BatchExecSortMergeJoinRule

    **对于有equal条件的join,会进入此规则，优化成SortMergeJoin**

有eq条件即匹配

val joinInfo = join.analyzeCondition
val isSortMergeJoinEnabled = !isOperatorDisabled(tableConfig, OperatorType.SortMergeJoin)
  !joinInfo.pairs().isEmpty && isSortMergeJoinEnabled

转换：

candidates.foreach {
case (requireLeftSorted, requireRightSorted) =>
  transformToEquiv(
    joinInfo.leftKeys,
    joinInfo.rightKeys,
    requireLeftSorted,
    requireRightSorted)
}

最终会生成BatchExecSortMergeJoin,简单看下最终生成的op：SortMergeJoinOperator，其内部有两个Sorter,处理数据时，会先将数据排序，根据左右join合并数据。

public class SortMergeJoinOperator extends TableStreamOperator<RowData>
      implements TwoInputStreamOperator<RowData, RowData, RowData>, BoundedMultiInput {
  private transient BinaryExternalSorter sorter1;
  private transient BinaryExternalSorter sorter2;
}

BatchExecNestedLoopJoinRule

左右遍历join ～，规则简单。但是flink做了个小优化，如果是semi或anti Join，会判断内层是否需要去重，效果也显而易见，如果重复很多则可以省去很多不必要的二层遍历。

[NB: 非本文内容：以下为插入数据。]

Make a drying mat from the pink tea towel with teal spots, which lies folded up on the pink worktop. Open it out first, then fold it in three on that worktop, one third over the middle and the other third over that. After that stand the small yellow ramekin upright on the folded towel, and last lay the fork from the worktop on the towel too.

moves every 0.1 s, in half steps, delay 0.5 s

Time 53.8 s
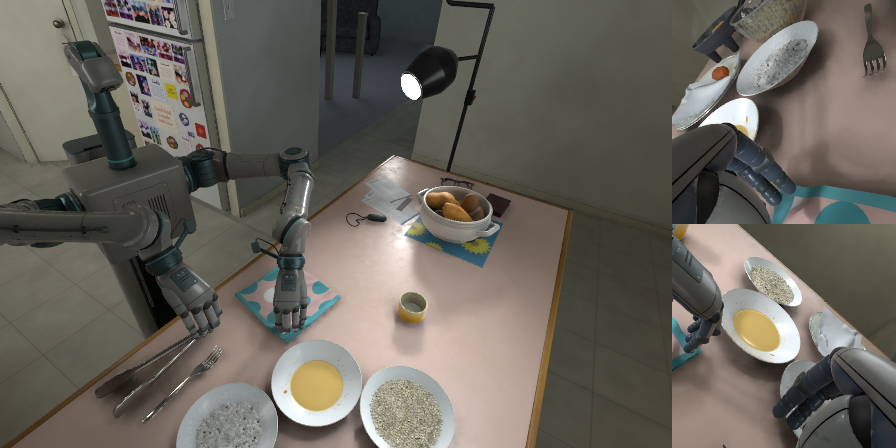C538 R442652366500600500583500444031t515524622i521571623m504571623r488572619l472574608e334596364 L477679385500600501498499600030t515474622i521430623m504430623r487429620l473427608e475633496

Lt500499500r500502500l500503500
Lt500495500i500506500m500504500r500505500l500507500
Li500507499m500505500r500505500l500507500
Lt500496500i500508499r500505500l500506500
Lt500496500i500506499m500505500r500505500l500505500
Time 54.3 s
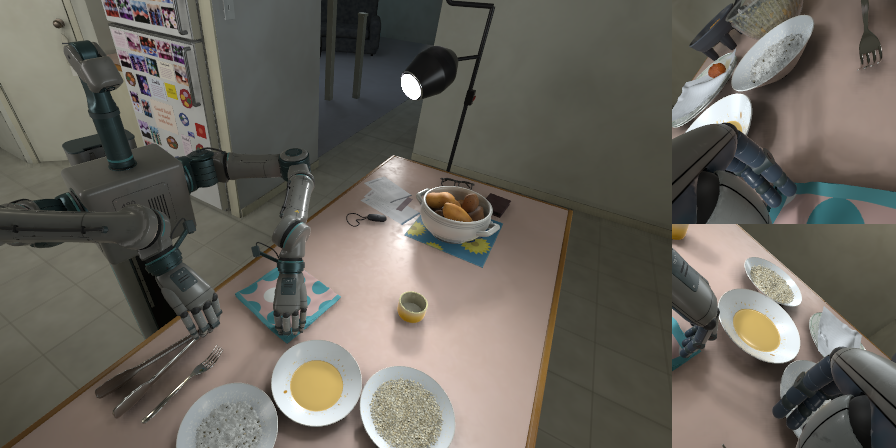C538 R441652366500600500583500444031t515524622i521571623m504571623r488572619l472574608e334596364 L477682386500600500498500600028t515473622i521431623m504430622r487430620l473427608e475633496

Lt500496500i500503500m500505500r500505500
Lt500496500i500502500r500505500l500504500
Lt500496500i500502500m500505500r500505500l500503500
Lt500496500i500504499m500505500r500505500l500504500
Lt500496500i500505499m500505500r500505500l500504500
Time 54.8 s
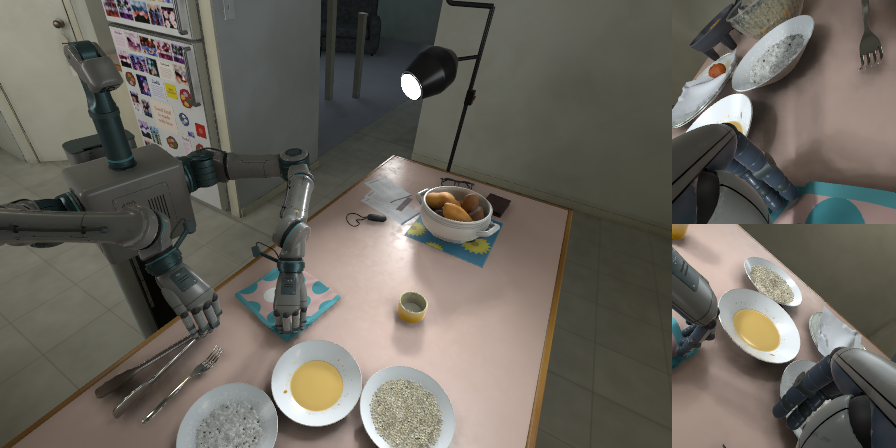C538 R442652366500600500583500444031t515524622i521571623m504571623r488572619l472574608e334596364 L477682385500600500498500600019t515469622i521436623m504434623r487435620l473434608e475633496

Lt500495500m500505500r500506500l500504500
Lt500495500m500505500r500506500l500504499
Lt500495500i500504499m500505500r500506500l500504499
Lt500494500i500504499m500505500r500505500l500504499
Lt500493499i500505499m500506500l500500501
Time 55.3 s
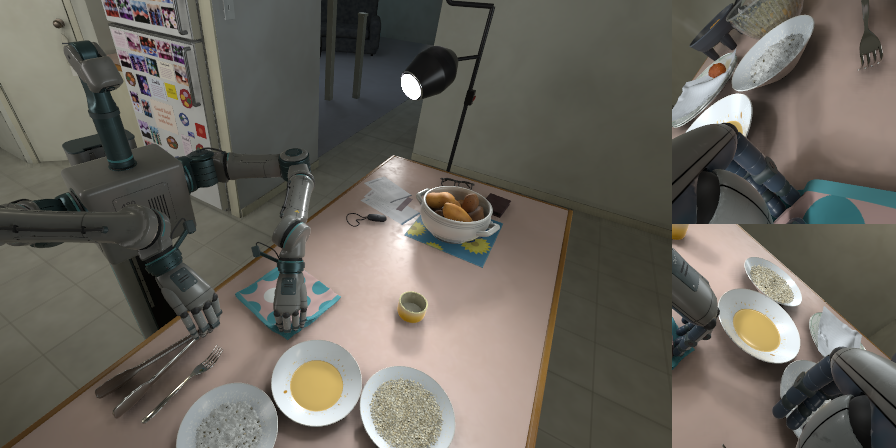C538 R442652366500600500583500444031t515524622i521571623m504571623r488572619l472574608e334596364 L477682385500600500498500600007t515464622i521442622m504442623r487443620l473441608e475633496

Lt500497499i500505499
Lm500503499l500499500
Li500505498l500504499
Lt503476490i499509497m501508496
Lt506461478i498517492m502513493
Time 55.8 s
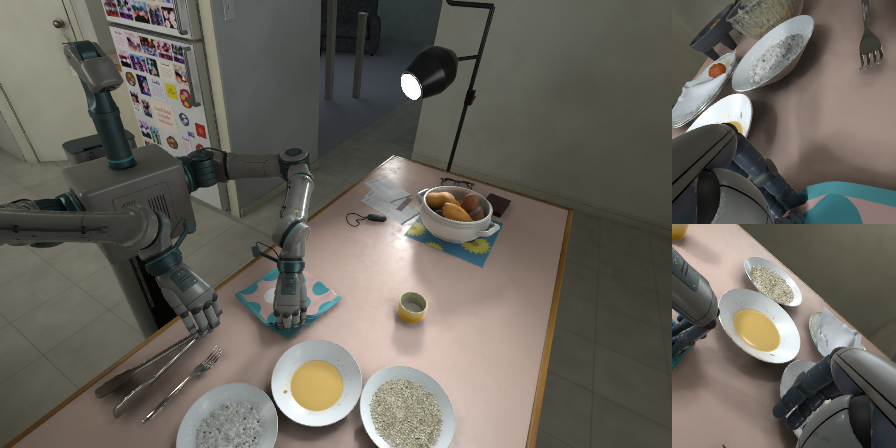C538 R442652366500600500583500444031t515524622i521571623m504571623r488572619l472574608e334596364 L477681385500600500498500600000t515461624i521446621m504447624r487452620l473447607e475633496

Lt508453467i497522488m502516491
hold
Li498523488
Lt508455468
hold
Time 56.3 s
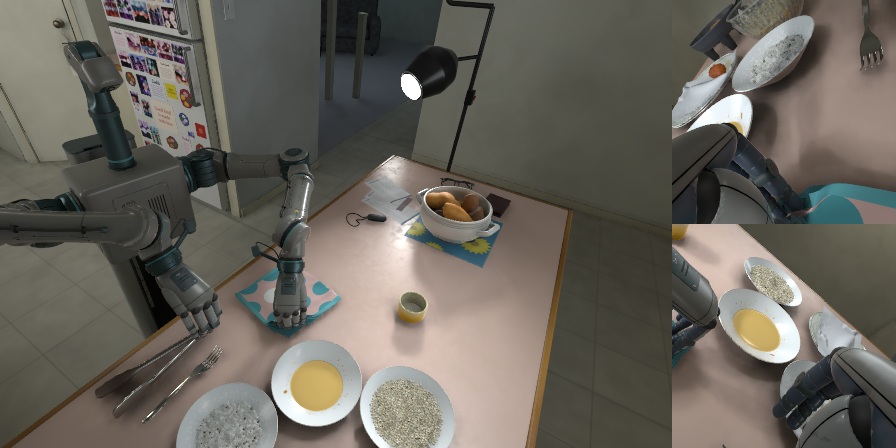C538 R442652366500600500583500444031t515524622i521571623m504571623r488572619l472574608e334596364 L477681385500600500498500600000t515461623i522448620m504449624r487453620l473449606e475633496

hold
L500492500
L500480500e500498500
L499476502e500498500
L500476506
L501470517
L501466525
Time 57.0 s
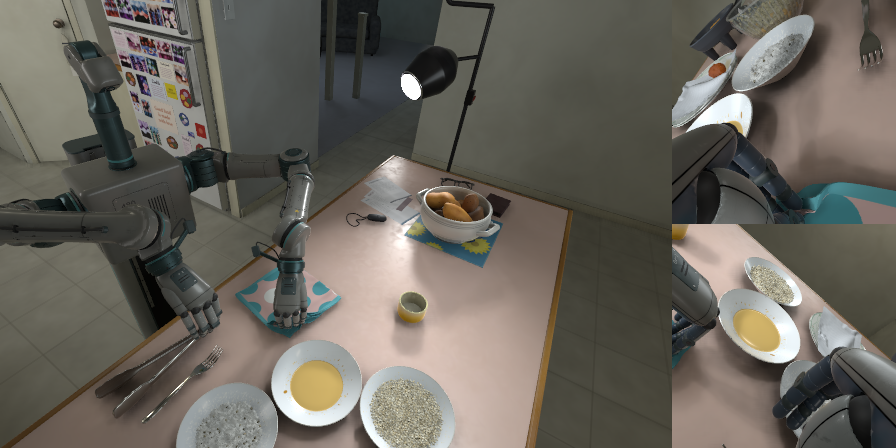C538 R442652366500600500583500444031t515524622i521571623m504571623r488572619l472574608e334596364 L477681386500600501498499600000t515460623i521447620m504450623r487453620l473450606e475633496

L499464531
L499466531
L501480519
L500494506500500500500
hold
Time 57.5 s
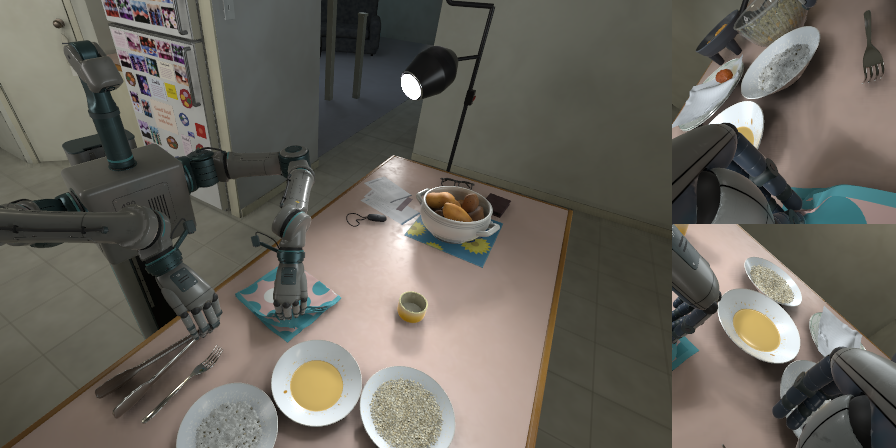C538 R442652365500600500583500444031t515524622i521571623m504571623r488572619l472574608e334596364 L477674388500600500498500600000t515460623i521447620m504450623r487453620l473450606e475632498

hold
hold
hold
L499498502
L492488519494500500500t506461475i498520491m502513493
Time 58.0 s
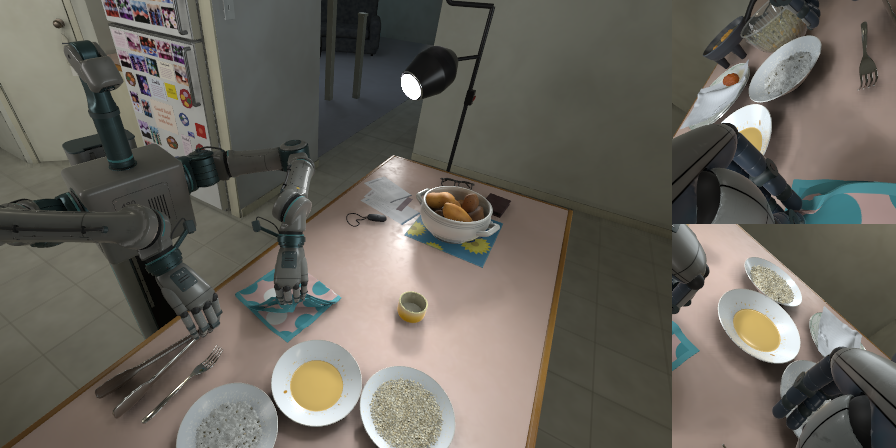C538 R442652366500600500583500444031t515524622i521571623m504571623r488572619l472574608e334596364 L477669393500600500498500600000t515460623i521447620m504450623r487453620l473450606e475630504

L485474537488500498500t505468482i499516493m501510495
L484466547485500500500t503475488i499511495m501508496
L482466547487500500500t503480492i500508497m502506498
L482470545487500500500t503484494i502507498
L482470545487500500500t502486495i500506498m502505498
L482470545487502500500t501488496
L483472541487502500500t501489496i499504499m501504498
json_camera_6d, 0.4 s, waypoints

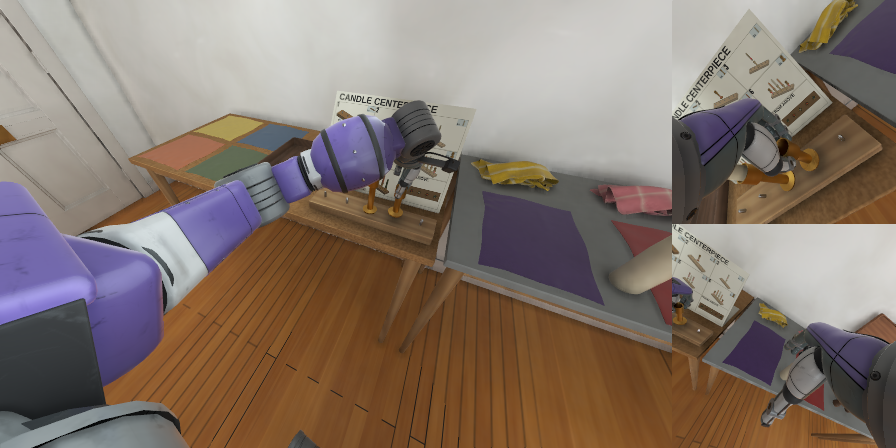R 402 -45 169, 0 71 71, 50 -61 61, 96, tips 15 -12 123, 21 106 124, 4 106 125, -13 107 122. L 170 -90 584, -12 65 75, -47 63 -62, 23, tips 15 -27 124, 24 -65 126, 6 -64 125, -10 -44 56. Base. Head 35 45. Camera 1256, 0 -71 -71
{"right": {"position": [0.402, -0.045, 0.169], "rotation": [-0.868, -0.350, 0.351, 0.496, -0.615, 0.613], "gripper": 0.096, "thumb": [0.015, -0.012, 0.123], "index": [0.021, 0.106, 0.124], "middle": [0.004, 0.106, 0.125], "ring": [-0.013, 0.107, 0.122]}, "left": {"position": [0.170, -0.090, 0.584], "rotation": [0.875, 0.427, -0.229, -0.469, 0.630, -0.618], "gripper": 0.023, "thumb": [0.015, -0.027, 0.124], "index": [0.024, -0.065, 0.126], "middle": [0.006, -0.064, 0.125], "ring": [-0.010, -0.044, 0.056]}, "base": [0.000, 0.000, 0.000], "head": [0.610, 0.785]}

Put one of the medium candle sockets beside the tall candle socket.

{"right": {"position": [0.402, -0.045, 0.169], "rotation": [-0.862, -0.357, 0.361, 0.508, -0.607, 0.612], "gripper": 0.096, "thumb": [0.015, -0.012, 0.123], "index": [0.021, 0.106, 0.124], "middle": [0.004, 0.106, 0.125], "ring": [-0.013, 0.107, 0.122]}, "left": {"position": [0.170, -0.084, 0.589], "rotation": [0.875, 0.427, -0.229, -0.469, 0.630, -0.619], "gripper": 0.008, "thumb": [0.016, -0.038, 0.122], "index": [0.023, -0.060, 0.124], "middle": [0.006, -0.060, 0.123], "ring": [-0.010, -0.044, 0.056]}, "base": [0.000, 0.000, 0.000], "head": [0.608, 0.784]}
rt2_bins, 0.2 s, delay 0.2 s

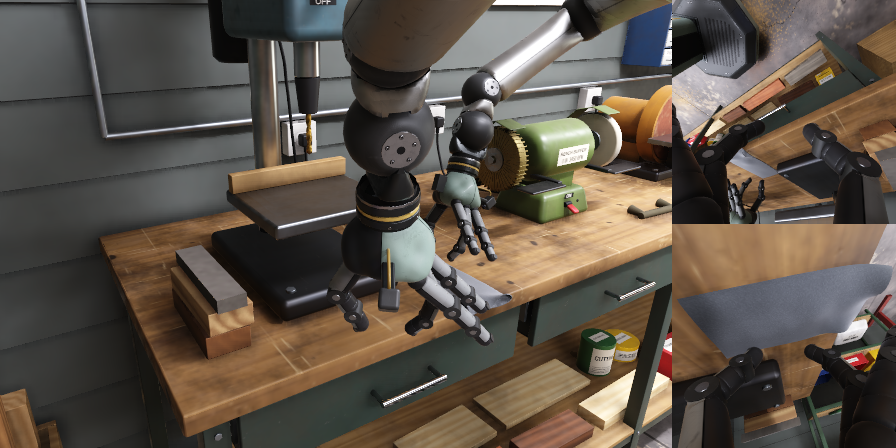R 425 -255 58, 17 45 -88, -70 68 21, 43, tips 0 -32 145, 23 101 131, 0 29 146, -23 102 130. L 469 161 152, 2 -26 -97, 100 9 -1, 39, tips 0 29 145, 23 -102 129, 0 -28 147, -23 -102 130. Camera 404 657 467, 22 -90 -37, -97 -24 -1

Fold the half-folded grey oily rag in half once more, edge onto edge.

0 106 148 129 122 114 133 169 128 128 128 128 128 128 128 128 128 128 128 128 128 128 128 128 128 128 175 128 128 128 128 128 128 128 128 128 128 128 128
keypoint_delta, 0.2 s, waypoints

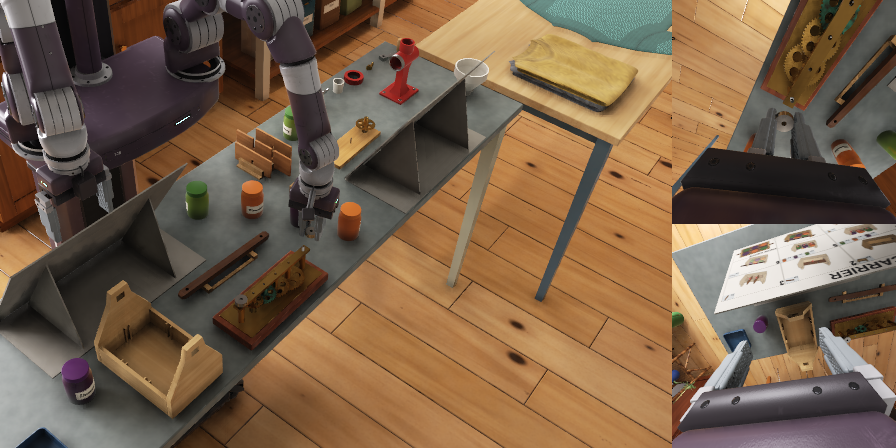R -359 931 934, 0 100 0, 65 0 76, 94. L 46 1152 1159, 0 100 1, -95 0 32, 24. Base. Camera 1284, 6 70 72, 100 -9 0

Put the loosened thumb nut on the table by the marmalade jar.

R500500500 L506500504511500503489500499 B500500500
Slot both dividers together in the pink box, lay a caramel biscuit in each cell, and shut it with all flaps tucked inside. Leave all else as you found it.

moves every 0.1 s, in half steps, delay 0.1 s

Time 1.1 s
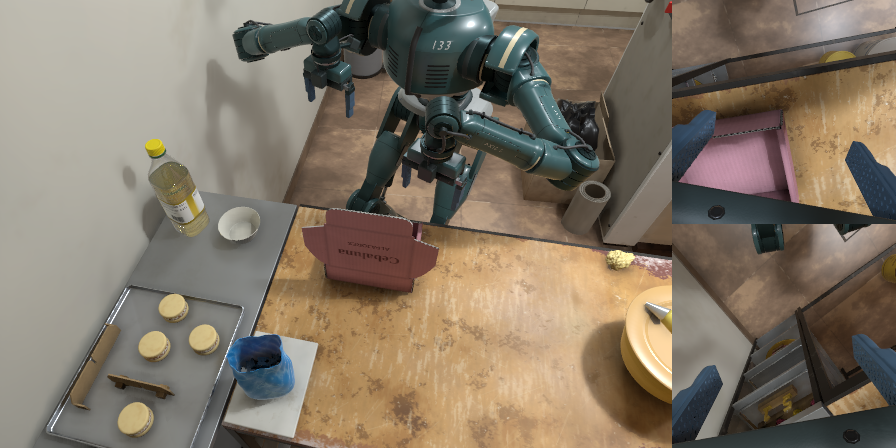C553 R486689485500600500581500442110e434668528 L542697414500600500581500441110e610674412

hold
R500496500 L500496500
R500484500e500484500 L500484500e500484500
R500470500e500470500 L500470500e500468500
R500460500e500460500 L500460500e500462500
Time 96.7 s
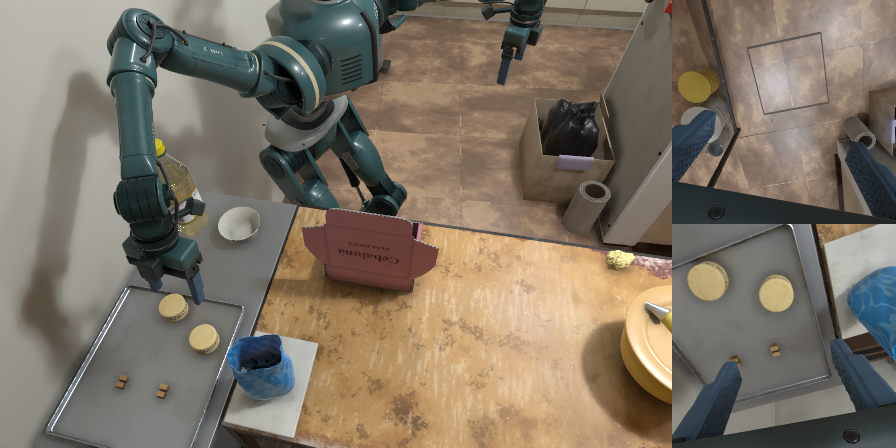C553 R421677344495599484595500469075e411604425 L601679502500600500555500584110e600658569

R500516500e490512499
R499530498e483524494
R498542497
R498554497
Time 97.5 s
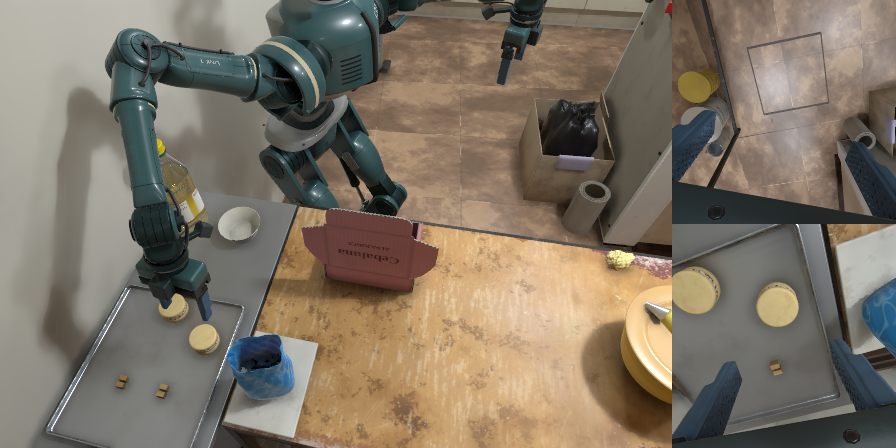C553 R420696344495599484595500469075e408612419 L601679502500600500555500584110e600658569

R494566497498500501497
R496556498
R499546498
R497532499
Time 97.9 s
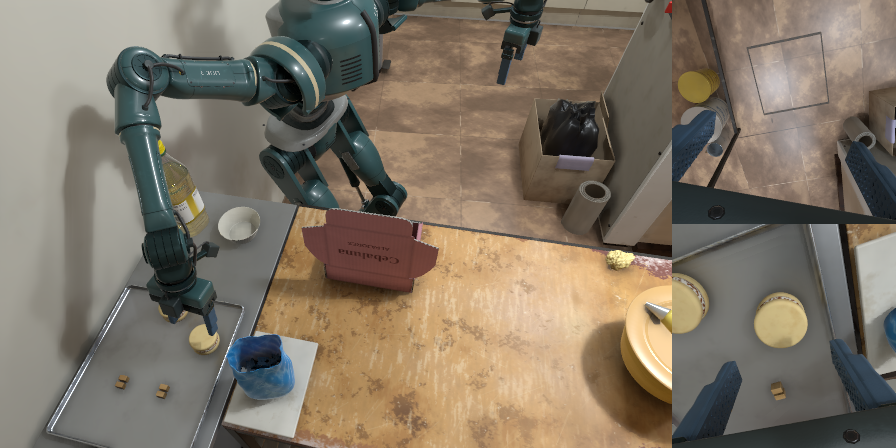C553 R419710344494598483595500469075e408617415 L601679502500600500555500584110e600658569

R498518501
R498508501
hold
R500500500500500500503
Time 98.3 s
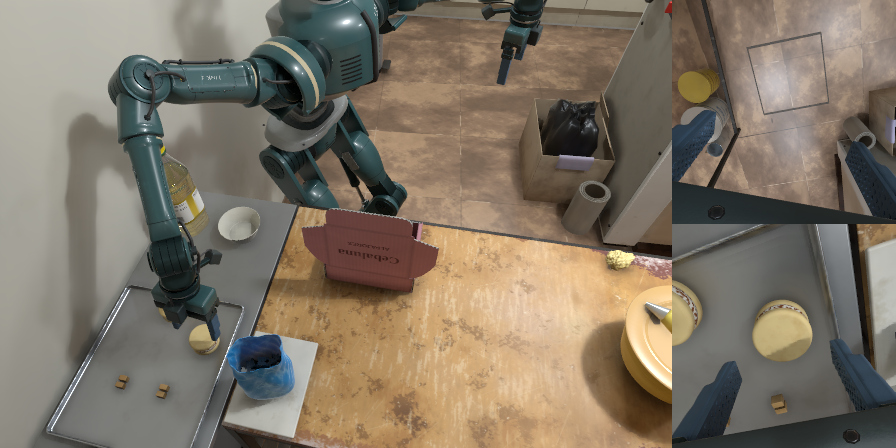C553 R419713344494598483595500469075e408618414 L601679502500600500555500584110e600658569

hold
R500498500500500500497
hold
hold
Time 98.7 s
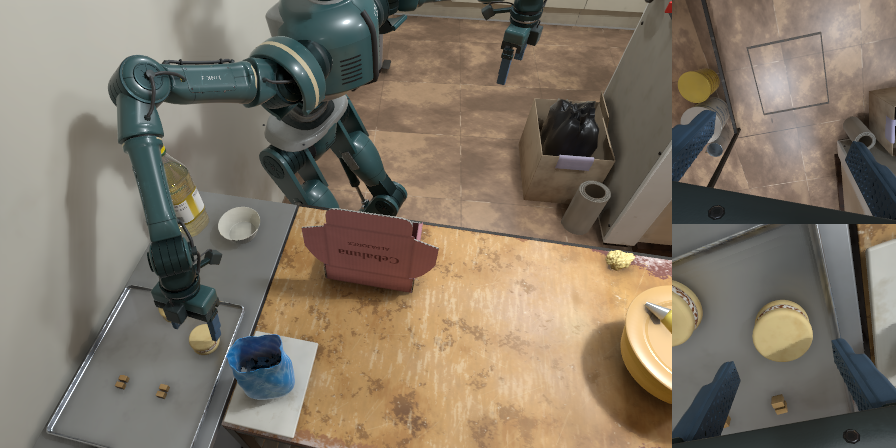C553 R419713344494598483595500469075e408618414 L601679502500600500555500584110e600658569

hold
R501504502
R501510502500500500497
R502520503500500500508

case JoinRelType.SEMI | JoinRelType.ANTI =>
  // We can do a distinct to buildSide(right) when semi join.
  val distinctKeys = 0 until join.getRight.getRowType.getFieldCount
  val useBuildDistinct = chooseSemiBuildDistinct(join.getRight, distinctKeys)
  if (useBuildDistinct) {
    addLocalDistinctAgg(join.getRight, distinctKeys, call.builder())
  } else {
    join.getRight
  }